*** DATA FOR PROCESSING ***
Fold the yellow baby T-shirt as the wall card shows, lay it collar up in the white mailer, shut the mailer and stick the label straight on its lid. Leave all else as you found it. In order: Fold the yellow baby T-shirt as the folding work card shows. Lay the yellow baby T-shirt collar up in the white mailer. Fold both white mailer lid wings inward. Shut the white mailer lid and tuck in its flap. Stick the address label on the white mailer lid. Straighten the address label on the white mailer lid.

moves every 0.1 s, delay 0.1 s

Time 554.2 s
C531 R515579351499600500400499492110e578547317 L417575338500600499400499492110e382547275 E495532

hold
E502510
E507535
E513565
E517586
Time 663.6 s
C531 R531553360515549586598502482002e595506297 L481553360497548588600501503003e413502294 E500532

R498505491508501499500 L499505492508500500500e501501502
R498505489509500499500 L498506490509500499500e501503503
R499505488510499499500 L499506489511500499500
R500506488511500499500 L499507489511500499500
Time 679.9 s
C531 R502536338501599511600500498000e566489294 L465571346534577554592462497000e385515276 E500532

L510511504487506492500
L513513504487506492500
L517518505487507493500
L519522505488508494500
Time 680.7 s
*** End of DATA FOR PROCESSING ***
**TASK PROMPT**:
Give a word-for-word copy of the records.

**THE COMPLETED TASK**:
Fold the yellow baby T-shirt as the wall card shows, lay it collar up in the white mailer, shut the mailer and stick the label straight on its lid. Leave all else as you found it. In order: Fold the yellow baby T-shirt as the folding work card shows. Lay the yellow baby T-shirt collar up in the white mailer. Fold both white mailer lid wings inward. Shut the white mailer lid and tuck in its flap. Stick the address label on the white mailer lid. Straighten the address label on the white mailer lid.

moves every 0.1 s, delay 0.1 s

Time 554.2 s
C531 R515579351499600500400499492110e578547317 L417575338500600499400499492110e382547275 E495532

hold
E502510
E507535
E513565
E517586
Time 663.6 s
C531 R531553360515549586598502482002e595506297 L481553360497548588600501503003e413502294 E500532

R498505491508501499500 L499505492508500500500e501501502
R498505489509500499500 L498506490509500499500e501503503
R499505488510499499500 L499506489511500499500
R500506488511500499500 L499507489511500499500
Time 679.9 s
C531 R502536338501599511600500498000e566489294 L465571346534577554592462497000e385515276 E500532

L510511504487506492500
L513513504487506492500
L517518505487507493500
L519522505488508494500
Time 680.7 s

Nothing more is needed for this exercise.